When scrolling the display of image information in the window, the address offset value Awsn of the window attribute register 13 may be changed. In the above embodiment, the case where the present invention is applied to an LCD controller of an image display device has been described as an example. Needless to say, it can be applied to

[0040]

According to the image display apparatus of the present invention, in so-called multi-window display, mask data for expressing the degree of overlap of individual windows to be displayed is generated in synchronization with the display operation, and display control is performed. it can. For this reason, by setting the degree of overlap of each window using the priority information corresponding to the order in which the windows overlap, it is possible to arbitrarily set the display shape of the window without changing the image information in the VRAM. it can.

Therefore, in order to change the vertical relationship of each window, it is sufficient to change the priority information.
There is no need to change the above image information. In order to change the display position and size of the window, the display position coordinates (origin, end point) of the corresponding window may be changed. Therefore, the vertical relationship of each window can be changed, and the display position and size can be changed quickly, and all means for changing the display state of the multi-window screen can be quickly performed.

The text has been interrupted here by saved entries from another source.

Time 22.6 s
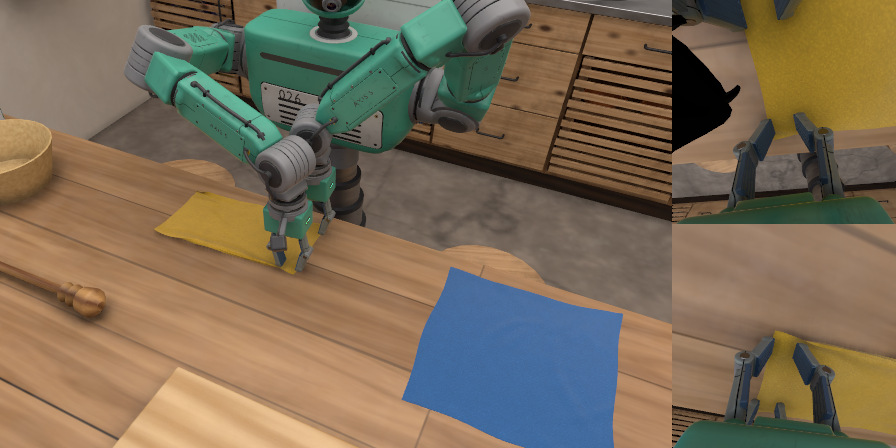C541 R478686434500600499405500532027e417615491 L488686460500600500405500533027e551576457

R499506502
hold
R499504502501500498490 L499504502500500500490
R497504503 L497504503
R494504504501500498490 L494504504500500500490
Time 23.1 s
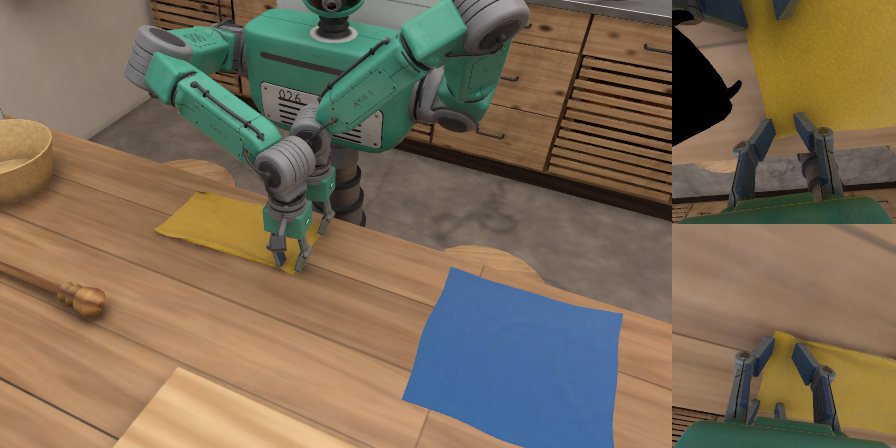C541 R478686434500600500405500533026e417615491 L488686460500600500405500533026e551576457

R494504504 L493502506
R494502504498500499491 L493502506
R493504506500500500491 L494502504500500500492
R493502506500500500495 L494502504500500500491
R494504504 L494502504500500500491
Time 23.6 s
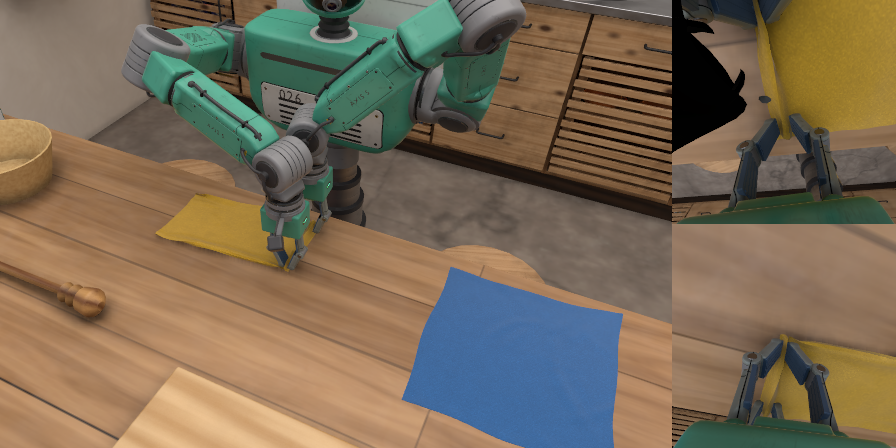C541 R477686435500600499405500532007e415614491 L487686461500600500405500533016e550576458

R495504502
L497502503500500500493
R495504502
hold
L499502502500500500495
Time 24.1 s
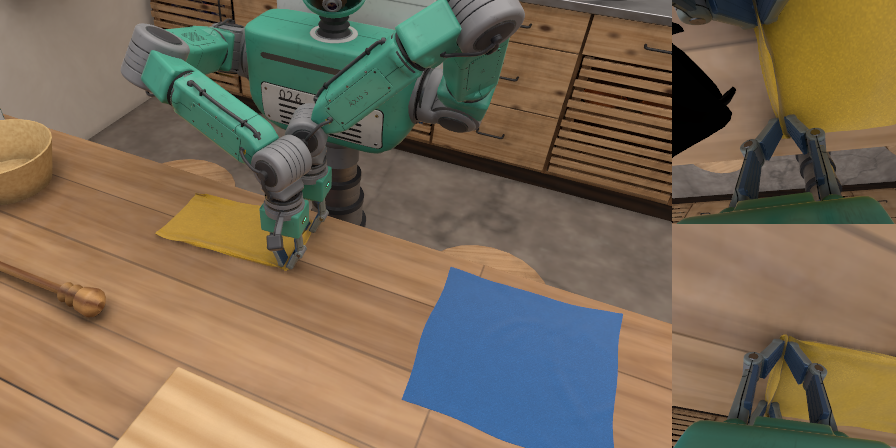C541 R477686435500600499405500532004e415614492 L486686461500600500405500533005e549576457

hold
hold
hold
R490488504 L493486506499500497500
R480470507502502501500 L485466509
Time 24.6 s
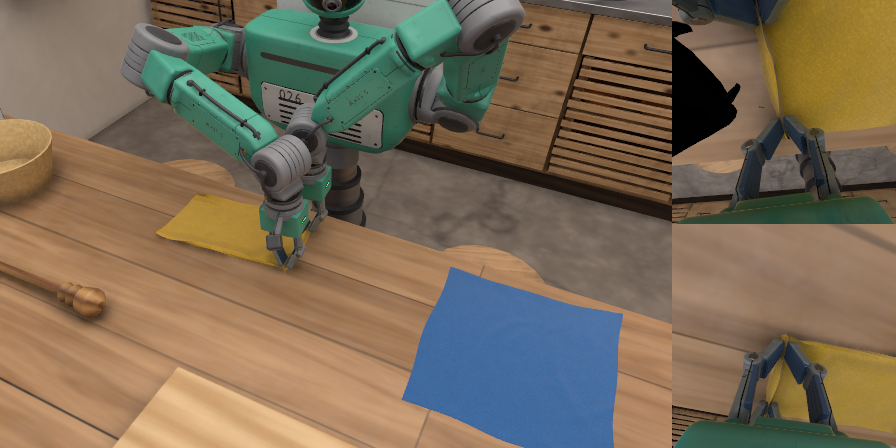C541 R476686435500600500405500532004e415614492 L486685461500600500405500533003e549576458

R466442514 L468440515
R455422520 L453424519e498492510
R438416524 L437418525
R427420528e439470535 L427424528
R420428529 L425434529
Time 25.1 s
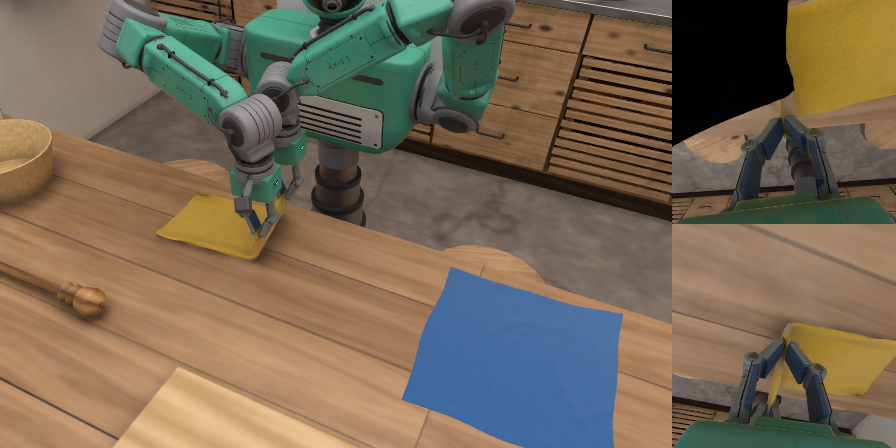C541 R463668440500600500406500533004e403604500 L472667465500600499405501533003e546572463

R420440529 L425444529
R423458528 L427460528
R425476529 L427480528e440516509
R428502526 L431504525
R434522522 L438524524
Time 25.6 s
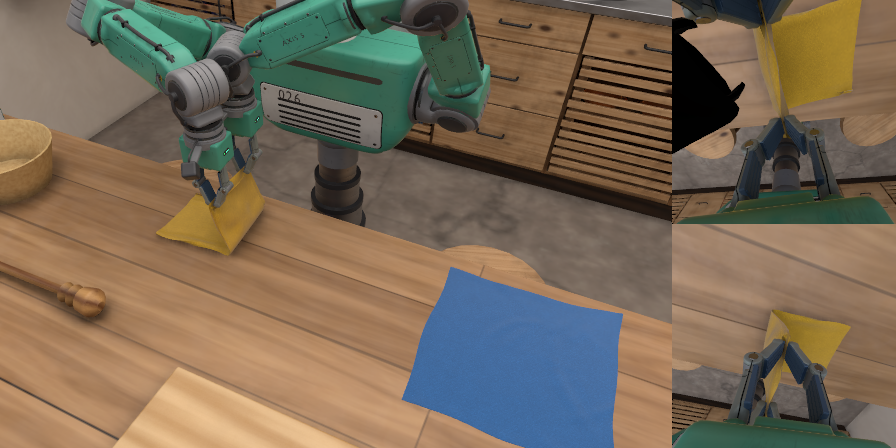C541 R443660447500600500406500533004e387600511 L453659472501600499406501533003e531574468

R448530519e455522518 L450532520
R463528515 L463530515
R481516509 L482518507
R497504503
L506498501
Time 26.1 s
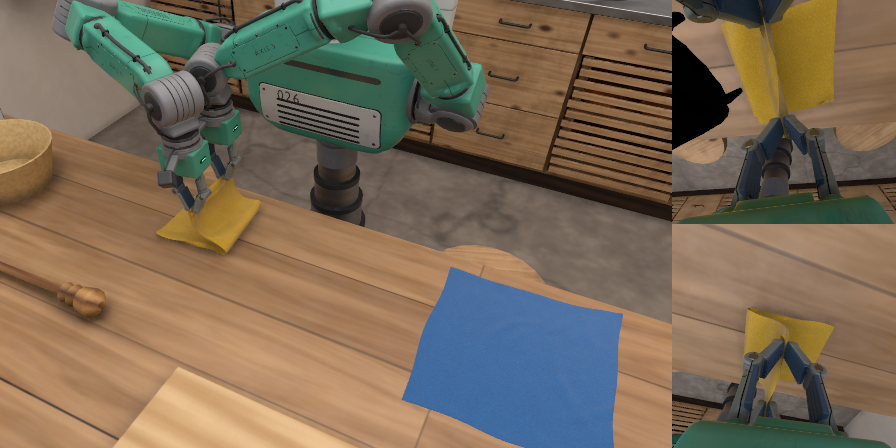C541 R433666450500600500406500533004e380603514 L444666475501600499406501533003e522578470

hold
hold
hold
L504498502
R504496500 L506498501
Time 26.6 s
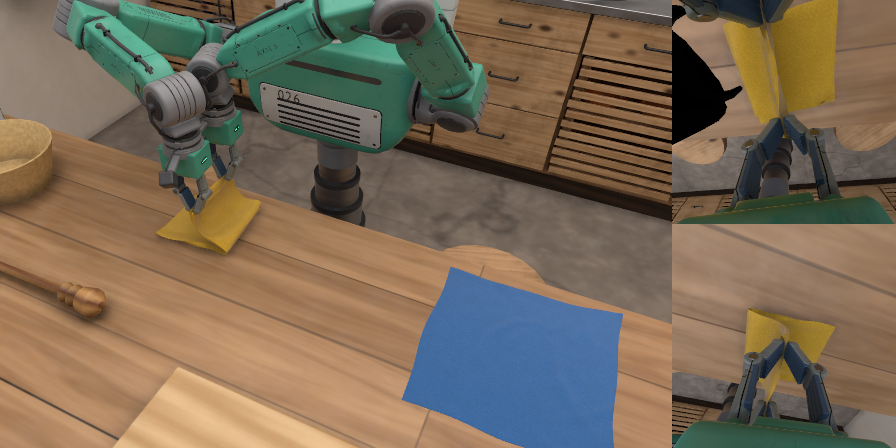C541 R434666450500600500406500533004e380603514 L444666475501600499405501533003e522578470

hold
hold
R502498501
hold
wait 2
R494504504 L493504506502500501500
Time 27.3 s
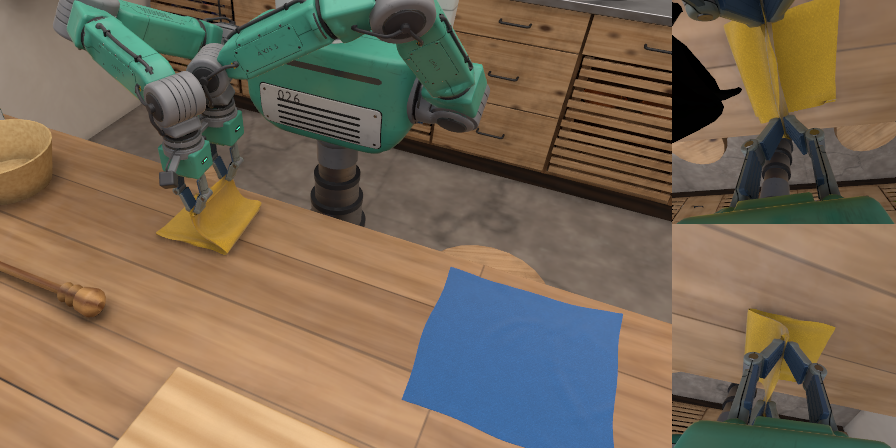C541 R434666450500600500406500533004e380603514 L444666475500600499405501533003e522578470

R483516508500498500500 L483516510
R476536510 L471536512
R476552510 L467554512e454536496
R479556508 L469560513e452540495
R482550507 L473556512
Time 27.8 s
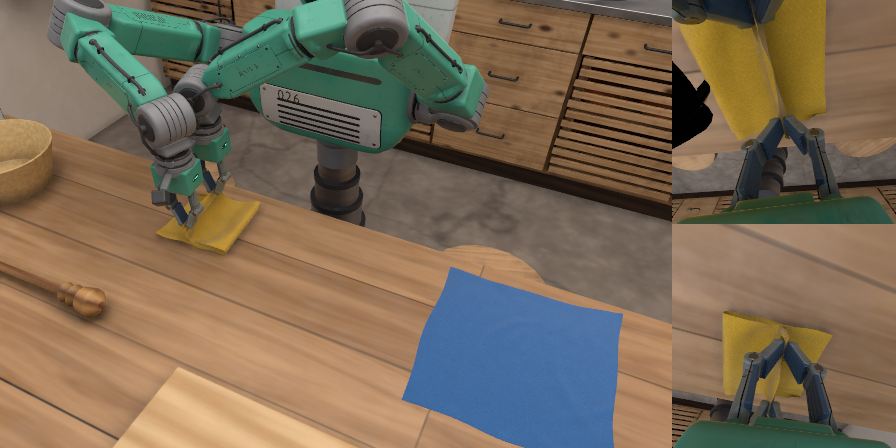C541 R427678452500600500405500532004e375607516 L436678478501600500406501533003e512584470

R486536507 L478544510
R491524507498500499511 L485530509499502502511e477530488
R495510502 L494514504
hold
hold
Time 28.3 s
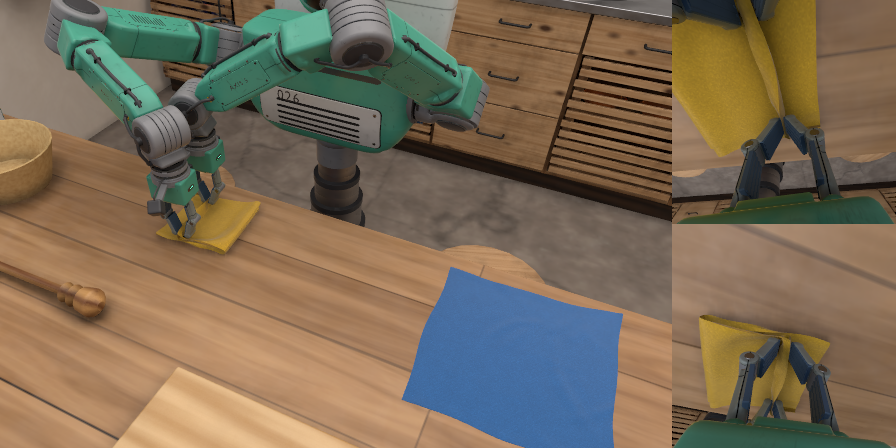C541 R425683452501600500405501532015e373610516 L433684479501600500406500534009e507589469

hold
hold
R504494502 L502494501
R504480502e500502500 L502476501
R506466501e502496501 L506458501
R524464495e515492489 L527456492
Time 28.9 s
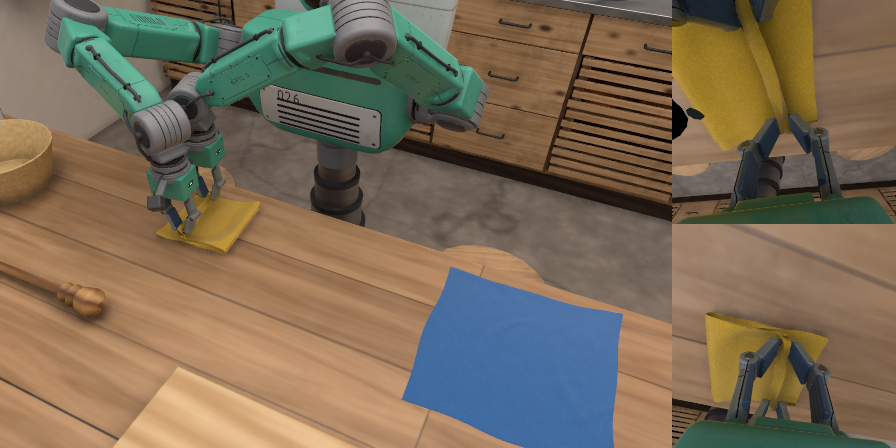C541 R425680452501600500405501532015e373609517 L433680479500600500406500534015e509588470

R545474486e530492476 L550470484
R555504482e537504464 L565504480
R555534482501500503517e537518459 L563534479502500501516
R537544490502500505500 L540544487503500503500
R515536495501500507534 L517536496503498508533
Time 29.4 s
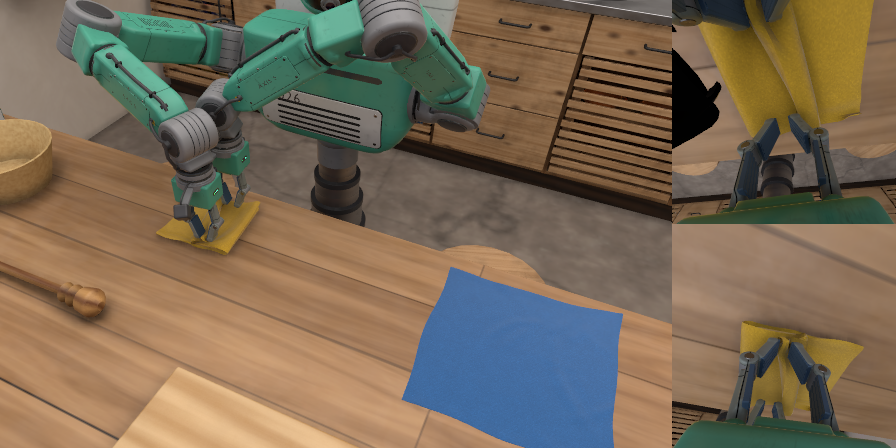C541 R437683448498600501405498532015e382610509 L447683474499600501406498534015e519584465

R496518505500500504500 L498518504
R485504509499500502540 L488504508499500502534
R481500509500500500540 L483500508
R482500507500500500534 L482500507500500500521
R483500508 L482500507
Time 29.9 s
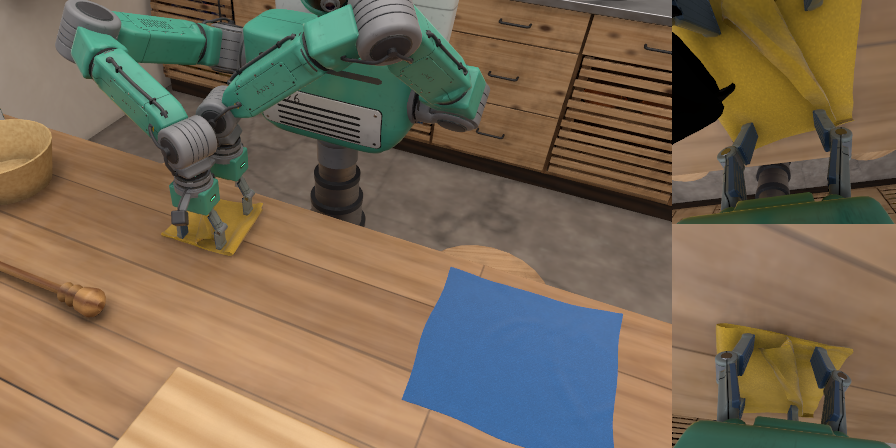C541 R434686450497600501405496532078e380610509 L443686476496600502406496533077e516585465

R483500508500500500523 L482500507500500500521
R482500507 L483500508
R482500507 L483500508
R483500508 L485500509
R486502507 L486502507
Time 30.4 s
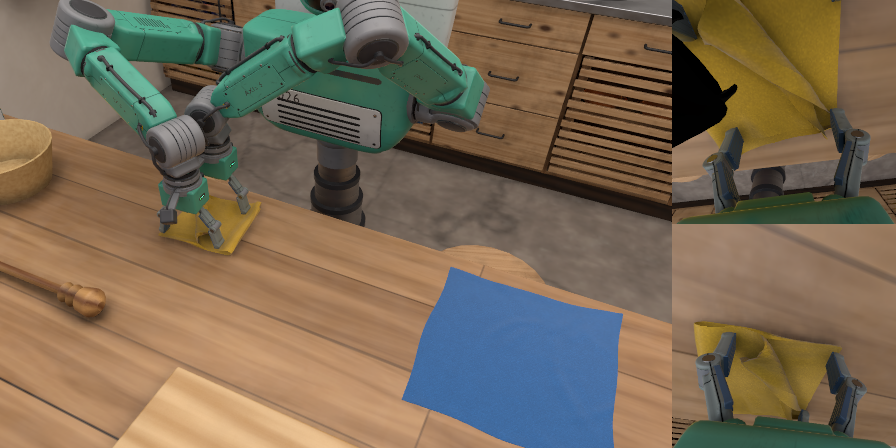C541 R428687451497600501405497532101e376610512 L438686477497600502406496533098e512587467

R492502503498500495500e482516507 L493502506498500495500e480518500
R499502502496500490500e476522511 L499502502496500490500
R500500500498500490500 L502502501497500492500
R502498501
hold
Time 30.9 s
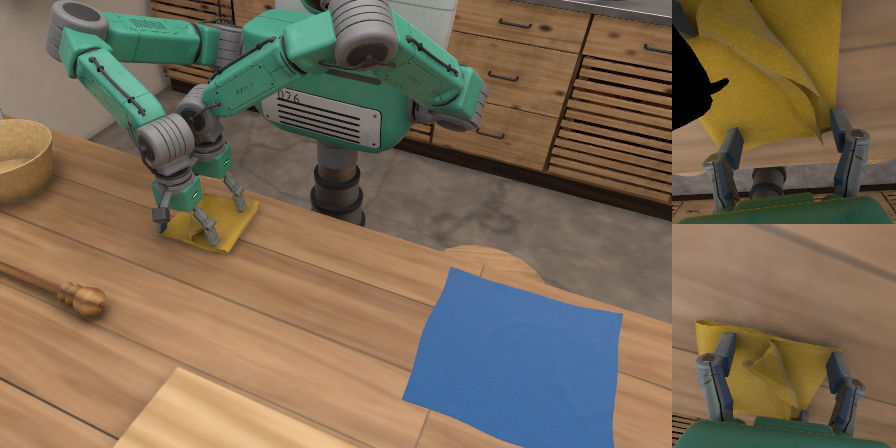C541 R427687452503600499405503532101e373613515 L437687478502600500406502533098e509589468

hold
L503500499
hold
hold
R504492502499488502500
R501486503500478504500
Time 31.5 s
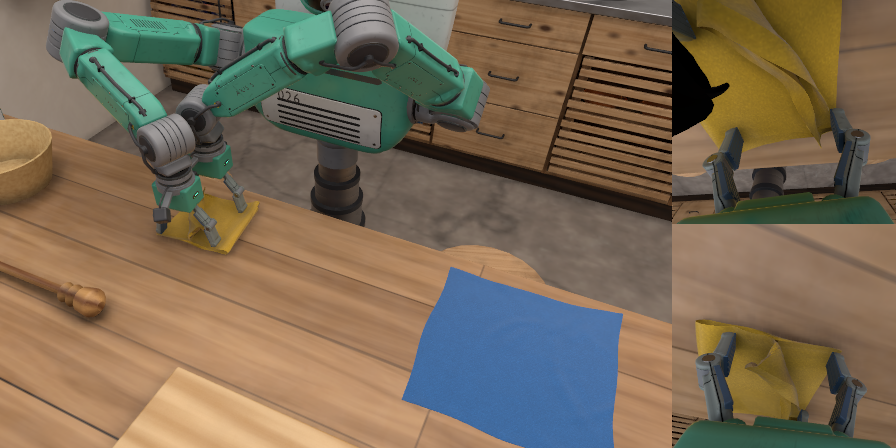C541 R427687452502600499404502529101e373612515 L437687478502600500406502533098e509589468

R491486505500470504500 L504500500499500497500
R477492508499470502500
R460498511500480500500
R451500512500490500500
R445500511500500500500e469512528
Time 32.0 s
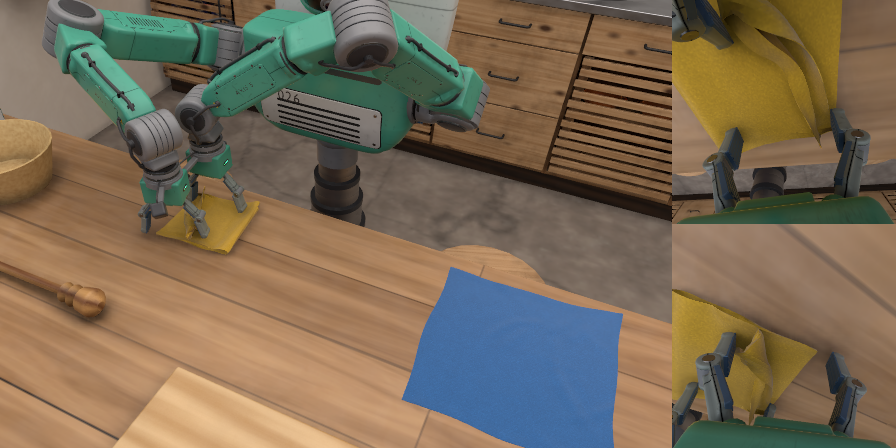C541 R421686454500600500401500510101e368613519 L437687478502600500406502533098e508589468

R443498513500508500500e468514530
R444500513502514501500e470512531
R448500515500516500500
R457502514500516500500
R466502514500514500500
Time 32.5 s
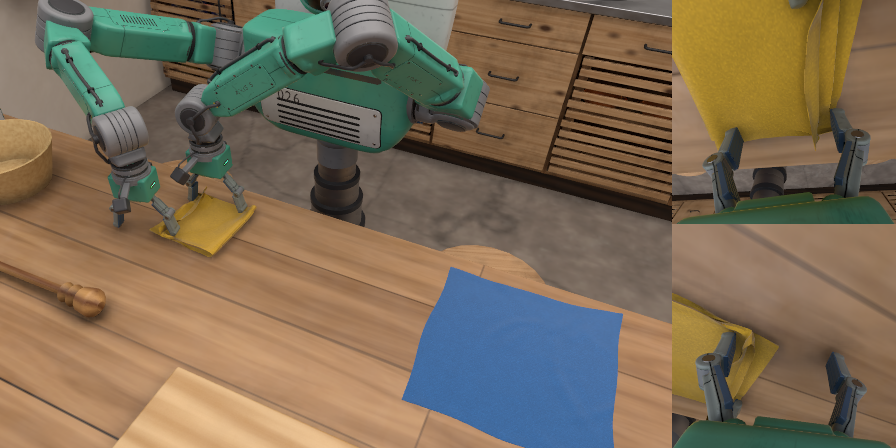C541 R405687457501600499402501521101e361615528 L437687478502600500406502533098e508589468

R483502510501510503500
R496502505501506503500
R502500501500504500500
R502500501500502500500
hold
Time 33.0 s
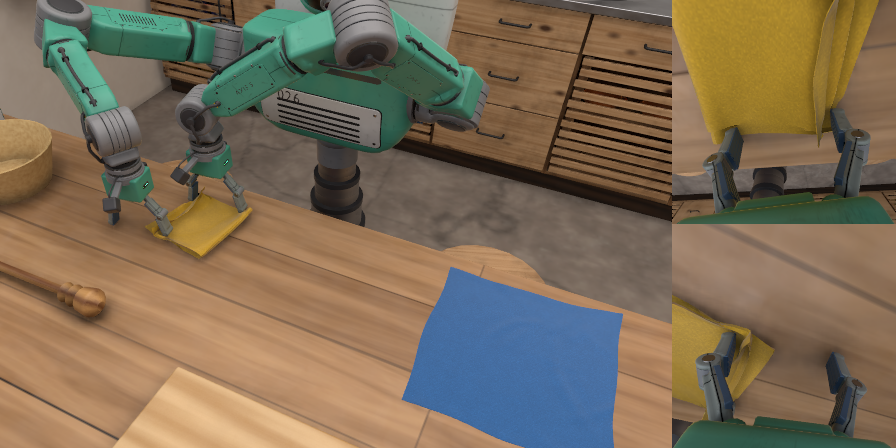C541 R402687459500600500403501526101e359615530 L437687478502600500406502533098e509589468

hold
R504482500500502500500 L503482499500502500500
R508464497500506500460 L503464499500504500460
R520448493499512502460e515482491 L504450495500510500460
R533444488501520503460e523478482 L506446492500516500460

[Brief description of the drawings]

FIG. 1 is a block diagram showing a relationship between a portion according to the present invention of a display control circuit 4 and a VRAM 7 and a display device 9 in FIG.

FIG. 2 is a block diagram showing an internal configuration of an embodiment of the image display device according to the present invention.

FIG. 3 is a diagram showing an example of a window display on a display screen.

[Explanation of symbols]

1: CPU 2: ROM 3: Timing generator 4: Display control circuit 5: Bus driver 6: Multiplexer 7: VRAM 8: Latch circuit 9: Display device 10: Display address bus 11: Main scanning counter 12: Sub scanning counter 13: Window attribute register 14: Priority register 15: Effective layer controller 16: Window attribute switch 17: Mask calculator 18: Address output unit

Claims (3)

[Claims] 1. A multi-window display means for setting a plurality of rectangular windows on a display screen and displaying image information stored in a plurality of image memory areas in each of the plurality of windows. An image display device, comprising: a display control unit that controls display contents by performing a mask process for expressing an overlap between windows displayed on the display screen in synchronization with a display operation. Display device. 2. The display control means includes at least a mask calculator and an effective layer controller, and outputs image information stored in an image memory area corresponding to the effective information output by the effective layer controller. 2. The image display device according to claim 1, wherein the mask calculator performs a mask process for preventing display of image information stored in an image memory area other than the image information. 3. The display control means includes at least a mask calculator, a window attribute register, a window attribute switch, and an effective layer controller, and an image memory area corresponding to the effective information output by the effective layer controller. The mask arithmetic unit performs a mask process for outputting the image information stored in the memory unit and not displaying the image information stored in the other image memory areas. 2. The image display device according to claim 1, wherein the shape of the window is changed by changing the attribute information by the window attribute switch.